Most Schools Are Under-Ventilated And That’s A Big Problem

Most Schools Are Poorly Ventilated––Why Are We Not Talking About This Before Reopening?

vents-in-schools-1
Scary Mommy and Chris Baldwin/Getty

Parents, students, and teachers are combatting so many personal, academic, and professional issues as schools begin to initiate their reopening plans. While some plans are stronger than others, and every state seems to be doing something slightly different (even from town to town, plans differ), there is one thing experts agree on — the need for clean air and proper ventilation in schools. 

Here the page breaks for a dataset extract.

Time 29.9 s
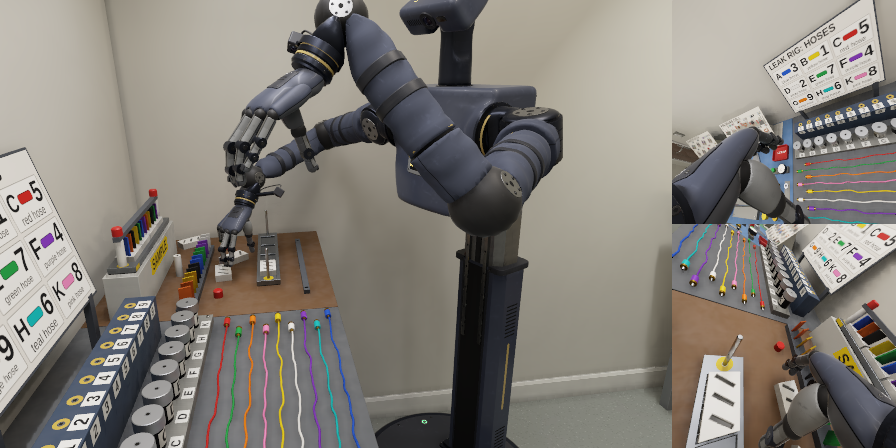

After all, there is evidence that COVID-19 is airborne, and outbreaks have been traced to groups of people who congregate in poorly ventilated areas. Packing kids and teachers into poorly ventilated classrooms, hallways, cafeterias, etc., is something that should be avoided at all costs.

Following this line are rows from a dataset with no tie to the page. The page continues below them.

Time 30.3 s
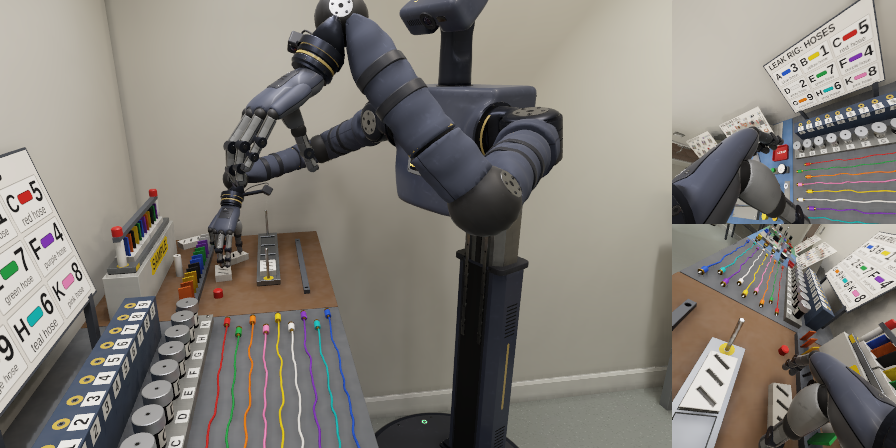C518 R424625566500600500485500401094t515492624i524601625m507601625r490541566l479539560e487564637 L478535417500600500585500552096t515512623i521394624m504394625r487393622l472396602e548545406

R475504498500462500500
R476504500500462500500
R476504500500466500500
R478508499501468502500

Even before COVID-19 was on our radar, a report from the U.S. Government Accountability Office found that 41% of public schools nationwide were using outdated HVAC systems, which can negatively impact air quality. Now that we are in the throes of a deadly pandemic, and also gearing up to send our kids back to school, this issue is more important than ever before. But, we know public schools are drastically underfunded, so the solution will not quick or easy, unfortunately. 

When I was in high school, my art teacher had severe asthma. She walked around with her inhaler in her pocket every single class because she never knew when she would have an asthma attack. She kept the doors open and windows cracked, even on the coldest of days, to combat the chalk or fumes from her students’ artwork clogging her airways. And she was onto something; the EPA suggests opening windows and/or screen doors as part of a measure to keep your home (or in this case, school) well-ventilated.

My own kids, who are slated to return to school in the second week of September, also suffer from asthma. I worry about them going back to school and being confined in the classroom all day. As it stands right now, my kids will be returning to school five days a week in-person. Parents do have the option to do a hybrid of three days in class and two days distance learning. Or commit to keeping their kids home for distance learning — the district is leaving it in the hands of the parents with the caveat of: “It is important for students and teachers to return to in-person sessions not only for growth but for social and emotional well-being, as well.”

There is no mention of what they will do to support the ventilation within the school, save to say, they will follow “State and local guidelines.” But if opening a damn window will keep them safe — then I say, open the window and I hope it makes it onto my state’s list of mandatory guidelines. This is one approach schools can take to help clean the air and fight against the coronavirus infiltrating the air systems within schools; they can open windows. Best of all, it’s easy, and it’s a free option to keep the air within classrooms and hallways a bit cleaner.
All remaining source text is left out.